17 Jul 2009

The Lighthouse


I had no idea, when I was walking the dog and trying ineffectually, to help Sandy fly his kite (Is it a man thing, kite flying? I just get in knots) that the lighthouse we could see from the dunes was THE lighthouse of Virginia Woolf fame and the beach around it up for sale - now sold at £70000 I think). I still remember the impact that book had on me when I read it 46 years ago (oh help!) It was the first novel I'd read that was at once poetic yet still a novel, many-layered, peopled with characters I came to know intimately and in some case (Charles Tansley) to hate with a frustrated, impotent, fury.

I wasn't to be a mother for another 10 years or more but I felt Mrs Ramsay's irritation and distress as her husband callously, thoughtlessly, with gloomy forecasts of inclement weather, destroyed the hopes and dreams of James, their young son, who so wanted an expedition to the Lighthouse the following day.

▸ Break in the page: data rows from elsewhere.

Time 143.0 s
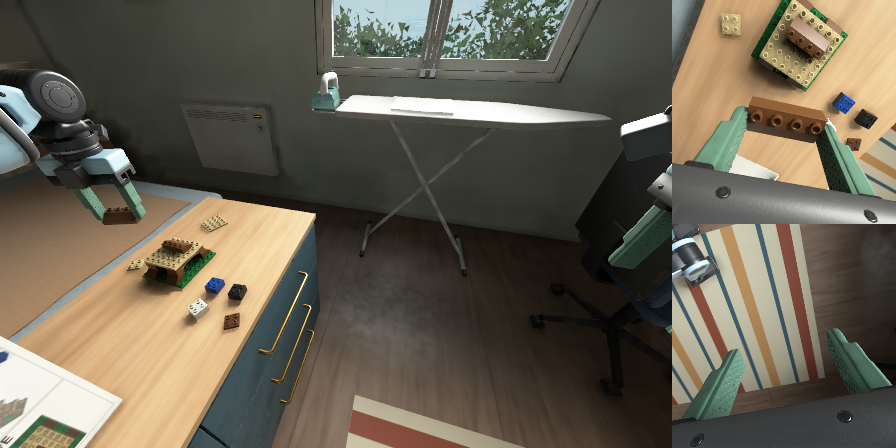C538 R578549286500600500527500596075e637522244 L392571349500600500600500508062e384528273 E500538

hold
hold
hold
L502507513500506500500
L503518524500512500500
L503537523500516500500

The other more complex themes I suppose I've either experienced myself or watched others going through in the many years that have passed since that first reading. The position of people who apparently arrive spontanteously and haphazardly into our lives and the influence they have over our subsequent passage, or the more permanent personalities we almost deny affecting us (I'm thinking of Mr. Ramsey here who, once cut adrift without his wife, suffered the anguish and fear which he scarcely acknowledged she had been softening and cushioning for him all their married life.)

The book has been a touch-stone for me - but rarely acknowledged for its influence on my life.